Note that `var_names` can be used for more complex naming (e.g., with spaces, brackets) that otherwise cannot be used with data frames. Alternatively, for more simple naming, we can name them directly.
```{r table1.4.2}
table1(df, A = a, B = b, D = d, A2 = ifelse(a > 1, 1, 0),
       splitby=~factor(c), 
       test=TRUE,
       type = c("simple", "condensed"))
```


You can also format the numbers (adding a comma for big numbers such as in 20,000 instead of 20000):
```{r table1.5}
table1(df, a, b, d, ifelse(a > 1, 1, 0),
       splitby=~factor(c), 
       test=TRUE,
       var_names = c("A", "B", "D", "New Var"),
       format_number = TRUE)
```

The table can be exported directly to a folder in the working directory called "Table1". Using `export`, we provide it with a string that will be the name of the CSV containing the formatted table.
```{r table1.6, eval=FALSE}
table1(df, a, b, d, ifelse(a > 1, 1, 0),
       splitby=~factor(c), 
       test=TRUE,
       var_names = c("A", "B", "D", "New Var"),
       format_number = TRUE,
       export = "example_table1")
```

This can also be outputted as a latex, markdown, or pandoc table (matching all the output types of `knitr::kable`). Below shows how to do a latex table (not using `kable` however, but a built-in function that provides the variable name at the top of the table):
```{r table1.7}
table1(df, a, b, d, "new var" = ifelse(a > 1, 1, 0),
       splitby = ~factor(c), 
       test = TRUE,
       output = "latex2")
```

Last item to show you regarding `table1()` is that it can be printed in a simplified and condensed form. This instead of reporting counts and percentages for categorical variables, it reports only percentages and the table has much less white space.
```{r simple_table1.1}
table1(df, a, b, d, "new var" = ifelse(a > 1, 1, 0),
       splitby = ~factor(c), 
       test = TRUE,
       type = c("simple", "condensed"))
```


## Table C

This function is to create simple, beautiful correlation tables. The syntax is just like `table1()` in most respects. Below we include all the numeric variables to see their correlations.
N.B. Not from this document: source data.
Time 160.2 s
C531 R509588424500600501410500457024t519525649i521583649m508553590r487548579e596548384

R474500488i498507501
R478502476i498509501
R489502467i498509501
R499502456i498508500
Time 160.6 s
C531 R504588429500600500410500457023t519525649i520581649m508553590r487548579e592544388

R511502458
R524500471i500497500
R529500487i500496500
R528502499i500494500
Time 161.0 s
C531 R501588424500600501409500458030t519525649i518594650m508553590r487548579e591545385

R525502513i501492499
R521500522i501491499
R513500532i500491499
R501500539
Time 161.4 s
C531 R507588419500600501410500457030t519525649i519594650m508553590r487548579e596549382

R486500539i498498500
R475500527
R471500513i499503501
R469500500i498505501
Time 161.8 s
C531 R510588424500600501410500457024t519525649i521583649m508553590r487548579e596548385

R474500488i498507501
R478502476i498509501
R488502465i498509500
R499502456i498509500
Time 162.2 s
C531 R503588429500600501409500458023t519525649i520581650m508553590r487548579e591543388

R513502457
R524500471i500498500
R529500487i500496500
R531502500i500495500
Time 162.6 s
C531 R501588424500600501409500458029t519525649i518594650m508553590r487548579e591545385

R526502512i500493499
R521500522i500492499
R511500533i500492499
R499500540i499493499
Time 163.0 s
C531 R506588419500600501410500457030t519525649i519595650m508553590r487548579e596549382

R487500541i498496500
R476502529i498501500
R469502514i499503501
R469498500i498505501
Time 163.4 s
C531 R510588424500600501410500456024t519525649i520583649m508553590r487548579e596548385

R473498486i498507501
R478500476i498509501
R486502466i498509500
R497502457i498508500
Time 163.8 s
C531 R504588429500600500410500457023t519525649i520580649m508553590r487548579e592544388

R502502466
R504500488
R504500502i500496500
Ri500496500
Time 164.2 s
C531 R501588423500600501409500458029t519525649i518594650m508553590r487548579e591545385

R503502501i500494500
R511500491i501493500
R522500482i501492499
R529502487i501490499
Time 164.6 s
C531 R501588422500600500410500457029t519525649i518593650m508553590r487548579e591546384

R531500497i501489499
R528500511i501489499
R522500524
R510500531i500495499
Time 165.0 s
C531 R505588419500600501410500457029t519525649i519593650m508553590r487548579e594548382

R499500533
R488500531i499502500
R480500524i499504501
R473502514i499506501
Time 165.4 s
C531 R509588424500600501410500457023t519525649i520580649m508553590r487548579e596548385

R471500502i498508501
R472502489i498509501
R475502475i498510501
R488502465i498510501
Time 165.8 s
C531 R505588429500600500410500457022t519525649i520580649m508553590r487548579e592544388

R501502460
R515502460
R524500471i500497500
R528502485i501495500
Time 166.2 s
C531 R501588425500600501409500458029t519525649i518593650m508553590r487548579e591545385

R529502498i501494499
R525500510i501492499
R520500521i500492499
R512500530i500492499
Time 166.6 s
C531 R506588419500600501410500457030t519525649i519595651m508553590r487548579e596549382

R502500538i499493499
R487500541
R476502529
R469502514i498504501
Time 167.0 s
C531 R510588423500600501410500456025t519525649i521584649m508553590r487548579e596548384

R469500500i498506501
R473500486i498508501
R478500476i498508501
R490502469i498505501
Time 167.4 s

Since there are missing values in `d` we will use the natural `na.rm=TRUE`.

```{r tableC.1}
tableC(df, 
       a, b, d,
       na.rm = TRUE)
```

All the adjustments that you can make in `table1()` can be done here as well. For example,

```{r tableC.2}
tableC(df, 
       "A" = a, "B" = b, "D" = d,
       na.rm = TRUE,
       output = "html")
```

## Table F

This function is to create simple frequency tables. The syntax is just like `table1()` and `tableC()` in most respects, except that it uses only one variable instead of many.

```{r tableF.1}
tableF(df, a)
```

Similarly to `table1()` we can use a `splitby` argument (or `group_by()`).

```{r tableF.2}
tableF(df, d, splitby = c)
```

```{r tableF.3}
df %>%
  group_by(c) %>%
  tableF(d)
```


## Table X

Lastly, `tableX()` is a pipe-able two-way version of `table()` with a similar syntax to that of the rest of the `furniture` functions.

```{r tableX.1}
df %>%
  tableX(c, ifelse(d > 500, 1, 0))
```

By default, it provides the total counts for the rows and columns with flexibility as to what is displayed and where.


## Conclusion

The four functions: `table1()`, `tableC()`, `tableF()`, and `washer()` add simplicity to cleaning up and understanding your data. Use these pieces of furniture to make your quantitative life a bit easier.